Nun konnte Ricarda ihre Tränen nicht mehr zurückhalten. Sie fühlte sich verraten, gerade von Steffen, der immer so getan hatte, als wollte er den Familienfrieden retten, selbst als sie schon geschieden waren. Steffen, bei dem sie gedacht hatte, sie könnten sich wieder annähern. Aber es war, wie es schon immer gewesen war, sie stand außen vor. Sie war diejenige, die alles kaputt machte.
Sie hätte ihm gerne gesagt, wie sinnlos und enttäuschend das alles war, wie weh ihr das tat, auch noch nach all den Jahren, aber eigentlich war genug gesagt worden, dachte sie, und legte auf.
Sie brauchte ein paar Minuten, um sich zu sammeln. Im Bad warf sie sich kaltes Wasser ins Gesicht und bürstete sich die Haare durch. Dann setzte sie in der Küche Teewasser auf und begann, Frühstück zu machen. Sie hatte keinen Hunger, doch sie musste sich beschäftigen, musste versuchen, dem Tag einen normalen Verlauf zu geben. Dann fühlte sie sich bereit, Ines anzurufen. Sie wollte nichts von dem Streit mit Steffen erwähnen, sie wollte nur reden, normal sein.
Beim ersten Anruf ging Ines nicht ans Telefon. Ricarda sah auf die Uhr. Es war nur ein wenig später als sonst, und sie wusste, Ines ging sonntags um diese Zeit so gut wie nie aus dem Haus. Vielleicht war ihr Freund zu Besuch. Ricarda hatte ihn nur mal auf einem Foto gesehen, obwohl Ines schon ein halbes Jahr mit ihm zusammen war.
Sie versuchte es noch einmal und ließ es lang klingeln, ehe sie wieder auflegte. Das ungute Gefühl in ihrem Magen wurde zu einem schweren, heißen Stein.
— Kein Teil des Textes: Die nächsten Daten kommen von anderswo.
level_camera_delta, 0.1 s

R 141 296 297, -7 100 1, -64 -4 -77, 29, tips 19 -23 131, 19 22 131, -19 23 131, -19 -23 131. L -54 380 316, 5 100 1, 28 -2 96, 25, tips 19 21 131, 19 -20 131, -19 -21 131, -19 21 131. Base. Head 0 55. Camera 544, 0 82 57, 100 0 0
Sie zwang sich, nicht in Panik zu geraten, normale Gründe zu finden, warum Ines nicht ans Telefon ging. Noch weitere zehn Minuten würde Ricarda warten, bis sie es wieder versuchen wollte. Nach sieben Minuten hielt sie es nicht mehr aus.
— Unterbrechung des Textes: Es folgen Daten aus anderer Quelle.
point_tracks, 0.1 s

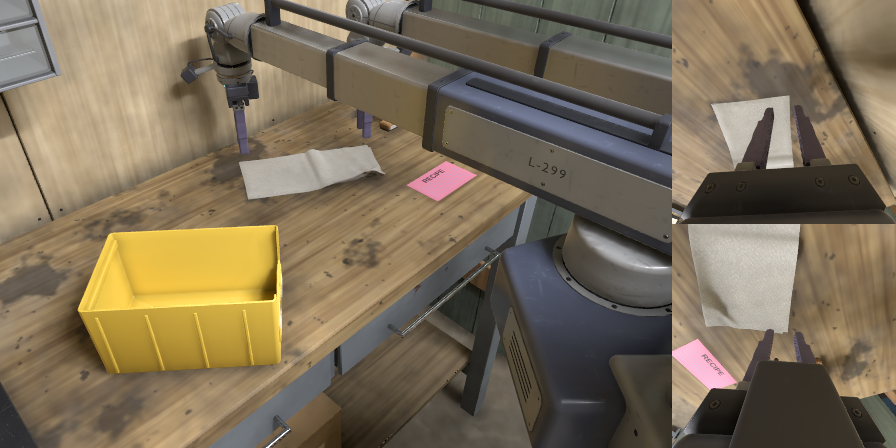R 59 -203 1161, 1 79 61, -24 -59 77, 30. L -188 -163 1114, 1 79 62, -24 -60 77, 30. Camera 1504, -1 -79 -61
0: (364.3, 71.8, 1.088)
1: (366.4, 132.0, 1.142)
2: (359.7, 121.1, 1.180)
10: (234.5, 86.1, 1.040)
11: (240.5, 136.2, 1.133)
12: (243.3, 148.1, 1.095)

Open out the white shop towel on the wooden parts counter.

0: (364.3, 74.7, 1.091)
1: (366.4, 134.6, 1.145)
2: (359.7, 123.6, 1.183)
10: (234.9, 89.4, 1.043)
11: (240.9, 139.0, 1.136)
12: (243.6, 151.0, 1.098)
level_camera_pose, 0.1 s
Endlich hob Ines ab. »Ja?«, fragte sie leise.
»Meine Güte«, rief Ricarda und überspielte ihre Erleichterung nur schlecht. »Du brauchst aber lange, habe ich dich etwa geweckt?«
»Nein, ich habe nur … Ich konnte nicht.«
»Hast du Besuch?«, fragte Ricarda, doch sie spürte schon an der Art ihrer Tochter, dass etwas anders war als sonst. Wage es nicht, Steffen, dachte sie, wage es nicht, meine Tochter gegen mich aufzuwiegeln.
»Nein, es ist alles okay, Mutti.«
»Bist du krank?«, versuchte Ricarda es auf ein Neues.
»Nicht so richtig.«
»Menschenskind, Ines, was heißt denn das? Musst du zum Arzt? Soll ich mich krankmelden und kommen?« Warum nicht, dachte sie, was für ein Gedanke. Einfach weg hier. Ganz weg, woanders anfangen, wo mich keiner kennt. Nur Ines und ich.
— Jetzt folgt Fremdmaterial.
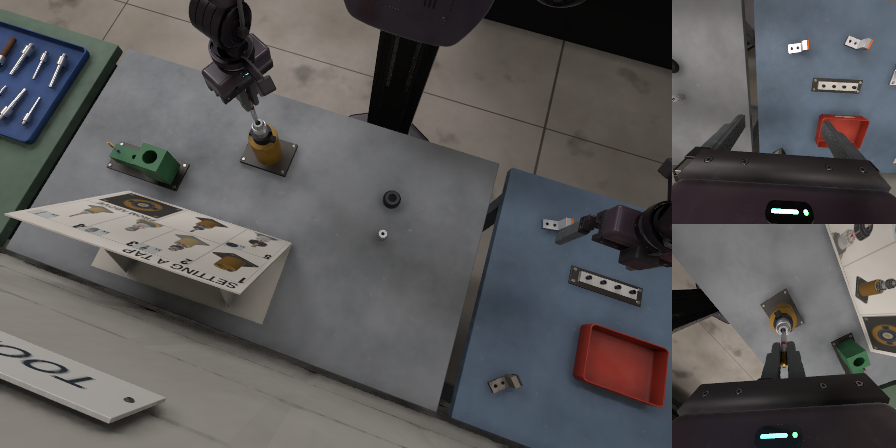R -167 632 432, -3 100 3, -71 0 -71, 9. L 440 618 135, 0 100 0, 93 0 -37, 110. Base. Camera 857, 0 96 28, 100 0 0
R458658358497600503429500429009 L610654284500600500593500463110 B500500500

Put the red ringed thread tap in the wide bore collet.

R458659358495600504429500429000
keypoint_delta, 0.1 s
»Nein, Mutti, musst du nicht.«
»Ines, ich höre doch, dass etwas ist mit dir. Willst du das Studium abbrechen? Du weißt, ich würde dich nie zwingen …«
»Mutti, ich werde verfolgt!«
»Wie bitte?«
»Ich glaube, ich werde verfolgt. Nein, ich bin sogar sicher.«
»Hast du etwa auch seltsame Post bekommen?«
»Ja, solche komischen Karten. Du etwa auch?«, fragte Ines verblüfft.
Steffen, du Idiot, triumphierte Ricarda, würde ich meiner eigenen Tochter so etwas antun?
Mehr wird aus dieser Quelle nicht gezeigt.